Зоркая душа у Агалапеи, почувствовала и это, понял Дедыш и вздохнул, на него навалилось что-то тягостное, и во рту пересохло. Но он осилил слабость и начал говорить с прежней мягкостью в голосе и с какой-то тягучестью, которая, впрочем, не раздражала, наапротив, заставляла внимательней прислушиваться, а то вдруг отыскать чудное за словом и млеть от этого и думать, что лишь ты разгадал, что скрывается за тем словом Дедыша.

Старец говорил про то, что у людей стало мало терпения, и они не умеют выслушать ближнего и не хотят знать про душу человеческую, что одна и вправе подыматься над сущим и уж оттуда, с необозримой высоты, наблюдать себя во плоти и дивиться, и отторгаться от своего деяния и искать в миру благостное, к добру склоненное.

— А то сказывают, вот де зло вершится на Руси нынче не просто так, от неустройства на сердце, а во имя добра. Ой ли?.. Иль уж не помнят люди, что к добру не придешь, сея зло, потому как одно зло рождает другое, и пуще всего видимо со стороны и обворожительно для слабого ума. Добро не рядится в пестрые одежды.

Дедыш говорил трудно, в лице у него наблюдалось напряжение. Агалапея хотела бы попросить, чтобы он замолчал, но что-то мешало ей, что-то видимое в глазах у Дедыша, большое и сильное, и нельзя было поломать сердечное, однажды выплеснувшееся.

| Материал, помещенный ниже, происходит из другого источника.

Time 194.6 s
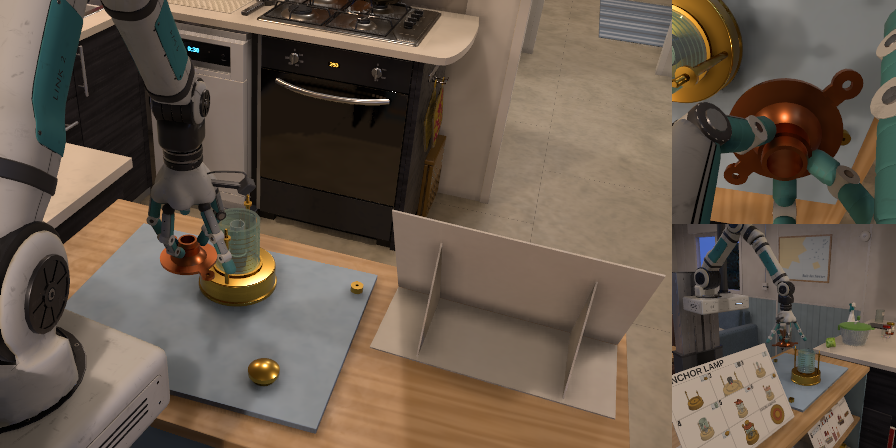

«Да что же это, Господи?..» — мысленно спрашивала Агалапея и все смотрела на старца, смотрела, а потом неожиданно для него, да и для себя тоже, заплакала по-бабьи обильными солеными слезами. Она уж не помнила, когда в последний раз плакала, глаза у нее в любую пору были сухие и как бы застывшие в ожидании еще большей беды, что падет на землю, уже и теперь горькую и обездоленную. Агалапея испугалась, а что как старец уйдет из жизни, что тогда?.. Иль не оскудеет и вовсе отчая земля, истаптываемая недоброту сеющими людьми, понимаемая ими как мачеха, а для тех, кто родился на ней в горькую годину, уже и теперь чужая?..

— Господи, спаси его и помилуй!.. — шептала Агалапея. — Пускай он, как и раньше, не поддается годам. Укрепи так!..

Агалапея вдруг увидела, что руки у Дедыша тонкие и слабые, и щеки опали, и уж можно заметить, как подрагивают скулы и постукивают зубы ослабленно и деревянно, а еще она разглядела на исхудавшей шее тонкую синюю жилку, она то появлялась, то пропадала, пока не исчезла. Агалапея долго ждала, когда жилка обозначится снова, напрягшись и стиснув пальцы, точно бы от этого зависело что-то важное. Но жилка так и не затрпетала на старческой шее. И Агалапея со страхом подумала, что Дедыш может уже сегодня помрет. Как и все на деревне, она считала старца вечным; коль скоро он живет, живет и небо над головой, ясное и изглубленное поутру, и чистая, отливающая синевой, ввечеру переливчатая и яркоструйная вода в Байкале, и земля-матушка, во всякую пору родимая и пуще чего другого близкая деревенскому миру. Да, раньше и помыслить не могла, что наступит срок, и Дедыш помрет, а вот нынче…

— О, Господи, грехи наши тяжкие!..

Агалапея едва совладала со слезами, сказала грустно:

— У тебя где-то травушка припрятана от болезней. Дай-ка сготовлю питье?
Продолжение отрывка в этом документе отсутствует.